Re: Joining on a view containing a UNION ALL produces a suboptimal plan on 9.3.4

От
Tom Lane
Дата:
Chris Hanks <christopher.m.hanks@gmail.com> writes:
> CREATE VIEW tables AS
>   SELECT a.*, b.col AS other_col
>   FROM a
>   LEFT JOIN b ON a.id = b.id
>   UNION ALL
>   SELECT c.*, d.col AS other_col
>   FROM c
>   LEFT JOIN d ON c.id = d.id;

> EXPLAIN ANALYZE
> SELECT *
> FROM tables
> WHERE id = 89; -- Index scans, as expected.

> EXPLAIN ANALYZE
> SELECT *
> FROM e
> JOIN tables ON e.col = tables.id
> WHERE e.id = 568; -- Big merge joins, when simple index scans should
> be possible?

> Would this be considered a deficiency in the optimizer? Is there a simple fix?

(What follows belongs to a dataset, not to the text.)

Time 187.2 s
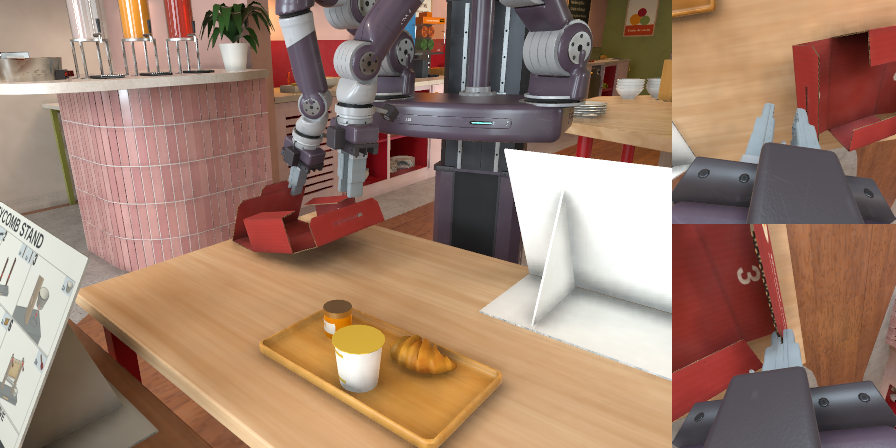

Don't hold your breath.  To arrive at the
union-on-the-inside-of-a-nestloop plan you're hoping for, the planner
would have to create a "parameterized path" for the UNION ALL structure.
But when you have joins in the arms of the UNION ALL, they are considered
to be independent subqueries, and we currently have a policy decision not
to try to generate parameterized paths for subqueries.  It'd be quite
expensive and I think the planner is probably lacking some necessary
mechanisms anyway.

Given that e.id is unique, you could possibly fake it with something like

select * from tables where id = (select e.col from e where e.id = 568);

            regards, tom lane


Re: Joining on a view containing a UNION ALL produces a suboptimal plan on 9.3.4

От
Chris Hanks
Дата:
That did the trick! Thanks, Tom!

On Thu, Jul 10, 2014 at 8:47 AM, Tom Lane <tgl@sss.pgh.pa.us> wrote:
> Chris Hanks <christopher.m.hanks@gmail.com> writes:
>> CREATE VIEW tables AS
>>   SELECT a.*, b.col AS other_col
>>   FROM a
>>   LEFT JOIN b ON a.id = b.id
>>   UNION ALL
>>   SELECT c.*, d.col AS other_col
>>   FROM c
>>   LEFT JOIN d ON c.id = d.id;
>
>> EXPLAIN ANALYZE
>> SELECT *
>> FROM tables
>> WHERE id = 89; -- Index scans, as expected.
>
>> EXPLAIN ANALYZE
>> SELECT *
>> FROM e
>> JOIN tables ON e.col = tables.id
>> WHERE e.id = 568; -- Big merge joins, when simple index scans should
>> be possible?
>
>> Would this be considered a deficiency in the optimizer? Is there a simple fix?
>
> Don't hold your breath.  To arrive at the
> union-on-the-inside-of-a-nestloop plan you're hoping for, the planner
> would have to create a "parameterized path" for the UNION ALL structure.
> But when you have joins in the arms of the UNION ALL, they are considered
> to be independent subqueries, and we currently have a policy decision not
> to try to generate parameterized paths for subqueries.  It'd be quite
> expensive and I think the planner is probably lacking some necessary
> mechanisms anyway.
>
> Given that e.id is unique, you could possibly fake it with something like
>
> select * from tables where id = (select e.col from e where e.id = 568);
>
>                         regards, tom lane